A recommender system can be viewed as a search ranking system, where the input query is a set of user and contextual information, and the output is a ranked list of items. Given a query, the recommendation task is to find the relevant items in a database and then rank the items based on certain objectives, such as clicks or purchases.
One challenge in recommender systems, similar to the general search ranking problem, is to achieve both memorization and generalization. Memorization can be loosely defined as learning the frequent co-occurrence of items or features and exploiting the correlation available in the historical data.Generalization, on the other hand, is based on transitivity of correlation and explores new feature combinations that have never or rarely occurred in the past. Recommendations based on memorization are usually more topical and directly relevant to the items on which users have already performed actions. Compared with memorization, generalization tends to improve the diversity of the recommended items. In this paper, we focus on the apps recommendation problem for the Google Play store, but the approach should apply to generic recommender systems.
譯文:

推薦系統可以被看做是一個搜索排序系統,其中輸入的query是一系列的用戶和文本信息,輸出是items的排序列表。給定一個query,推薦的任務就是到數據庫中去找出相關的items,然後對這些items根據相關對象,如點擊或者購買行爲,進行排序。
和傳統的搜索排序問題一樣,在推薦系統中,一個挑戰就是區域同時達到memorization和generalization。Memorization可以被大概定義爲學習items或者features之間的相關頻率,在歷史數據中探索相關性的可行性。Generalizaion的話則是基於相關性的傳遞,去探索一些在過去沒有出現過的特徵組合。基於memorization的推薦相對來說具有局部性,是在哪些用戶和items已經有直接相關聯的活動上。相較於memorization,generalization嘗試去提高推薦items的多元化。在這篇paper中,我們主要關注Google Play 商店的app推薦問題,但是該方法對推薦系統具有通用性。

點評:
這裏我沒有對memorization和generalization進行翻譯,因爲我也不知道怎麼翻譯,memorization的話就是去把歷史數據中顯性的非線性找出來,generalization的就是範化性,就是把一些隱性的找出來。

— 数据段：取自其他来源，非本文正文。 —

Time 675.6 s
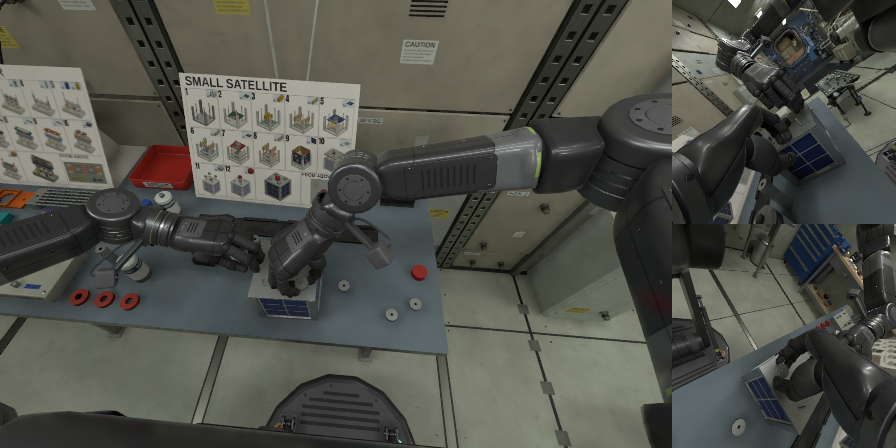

For massive-scale online recommendation and ranking systems in an industrial setting, generalized linear models such as logistic regression are widely used because they are simple, scalable and interpretable. The models are often trained on binarized sparse features with one-hot encoding. E.g., the binary feature “user_installed_app=netflix ”has value 1 if the user installed Netflix. Memorization can be achieved effectively using cross-product transformations over sparse features, such as AND( user_installed_app=netflix, impression_app=pandora”), whose value is 1 if the user installed Netflix and then is later shown Pandora. This explains how the co-occurrence of a feature pair correlates with the target label. Generalization can be added by using features that are less granular, such as AND ( user_installed_category=video, impression_category=music ), but manual feature engineering is often required. One limitation of cross-product transformations is that they do not generalize to query-item feature pairs that have not appeared in the training data.

譯文:
在工業中,對於大規模的在線推薦和排序系統,想邏輯迴歸這樣的廣義線性模型應用是相當廣泛的,簡單,伸縮性好,可解釋性強。可以餵給它一些one-hot編碼的稀疏特徵,比如二值特徵‘user_installed_app=netfix’表示用戶安裝了Netflix。Memorization則可以通過對稀疏特徵做交叉積轉換獲得,就是求交叉特徵,比如AND操作 (user_installed_app= netflix, impression_app=pandora )這兩個特徵,當用戶安裝了Netflix並且之後展示在Pandora上,那麼得到特徵的值爲1,其餘爲0.這個交叉特徵就展示了特徵對之間的相關性和目標lable之間的關聯。Generalization可以通過增加一些粗粒度的特徵實現,如AND(user_installed_category=video, impression_category=music ),但是這寫都是需要手工做特徵工程實現。交叉積轉換的一個限制就是他們不能生成從未在訓練數據中出現過的query-item特徵對。

點評:
這裏主要是對接下來線性模型需要的特徵做了下解釋,一個是one-hot,比較稀疏。一個是交叉特徵,簡單的說就是AND,就是特徵之間做笛卡爾積。用於線性模型去尋找顯性的非線性。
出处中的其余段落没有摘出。